# Relax and Merge: A Simple Yet Effective Framework for Solving Fair k-Means and k-sparse Wasserstein Barycenter Problems

This code is the official implementation of the paper "Relax and Merge: A Simple Yet Effective Framework for Solving Fair k-Means and k-sparse Wasserstein Barycenter Problems".

## Requirements

Operating system: Ubuntu 20.04+
g++ and python3.10+ (with optimizer gurobi)

To install requirements:

```setup
pip install -r requirements.txt
```

## Run an example

### Algorithm 1 ---- main.py

Run our main algorithm (Algorithm 1 in our paper) with default dataset (`bank`):

```
python main.py
```

If you want to change dataset, you can pass the argument of dataset like this:
```
python main.py dataset
```
The term should be replaced by the following options: `moons`, `bank`, `adult`, `creditcard`, `census`, `hypercube`, `cluto`, `balanced_cluto`, `complex`, `balanced_complex`.

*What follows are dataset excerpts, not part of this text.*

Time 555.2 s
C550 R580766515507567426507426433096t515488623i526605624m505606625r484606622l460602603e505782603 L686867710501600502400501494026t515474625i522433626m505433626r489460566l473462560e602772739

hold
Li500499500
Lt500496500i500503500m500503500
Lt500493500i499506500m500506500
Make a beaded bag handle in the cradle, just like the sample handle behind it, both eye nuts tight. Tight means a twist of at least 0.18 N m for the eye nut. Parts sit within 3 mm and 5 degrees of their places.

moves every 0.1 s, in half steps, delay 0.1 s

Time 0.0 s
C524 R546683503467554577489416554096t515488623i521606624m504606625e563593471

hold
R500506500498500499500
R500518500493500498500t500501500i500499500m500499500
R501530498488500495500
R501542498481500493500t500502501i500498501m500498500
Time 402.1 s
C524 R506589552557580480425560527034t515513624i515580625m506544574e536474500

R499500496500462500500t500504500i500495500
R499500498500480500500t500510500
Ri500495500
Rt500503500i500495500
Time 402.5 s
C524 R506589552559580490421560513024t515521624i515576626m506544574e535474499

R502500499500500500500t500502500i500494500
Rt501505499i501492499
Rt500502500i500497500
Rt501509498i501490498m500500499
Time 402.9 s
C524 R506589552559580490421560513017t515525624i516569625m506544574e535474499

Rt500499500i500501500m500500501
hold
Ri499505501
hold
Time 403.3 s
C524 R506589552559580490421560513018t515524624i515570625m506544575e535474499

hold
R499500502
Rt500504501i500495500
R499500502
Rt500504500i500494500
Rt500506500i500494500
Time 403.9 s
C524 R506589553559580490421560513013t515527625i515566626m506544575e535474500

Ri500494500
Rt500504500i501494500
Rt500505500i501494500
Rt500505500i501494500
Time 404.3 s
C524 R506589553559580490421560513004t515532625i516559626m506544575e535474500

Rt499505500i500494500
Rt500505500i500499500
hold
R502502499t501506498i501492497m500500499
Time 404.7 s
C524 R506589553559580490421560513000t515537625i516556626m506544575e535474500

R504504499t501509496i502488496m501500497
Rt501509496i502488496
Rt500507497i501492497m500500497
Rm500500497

### Algorithm 2 ---- strictly_means.py

Similar to `main.py`, our strictly fair k means algorithm (Algorithm 2 in our paper) with default dataset (`moons`) can be executed by the following command:

```
python strictly_means.py
```

You can also use other datset like this:
```
python strictly_means.py dataset
```

Note that `strictly_means.py` can only take strictly fair datasets, which are `moons`, `hypercube`, `cluto`, `balanced_cluto`, `complex` and `balanced_complex`.

### Our rounding algorithm

Similarily, to test our rounding algorithm and calculate the violation, you need to type:
```
python test_rounding.py moons
```

You can also change the datasets from:
`moons`, `hypercube`, `complex`, `cluto`, `breastcancer`, `biodeg`.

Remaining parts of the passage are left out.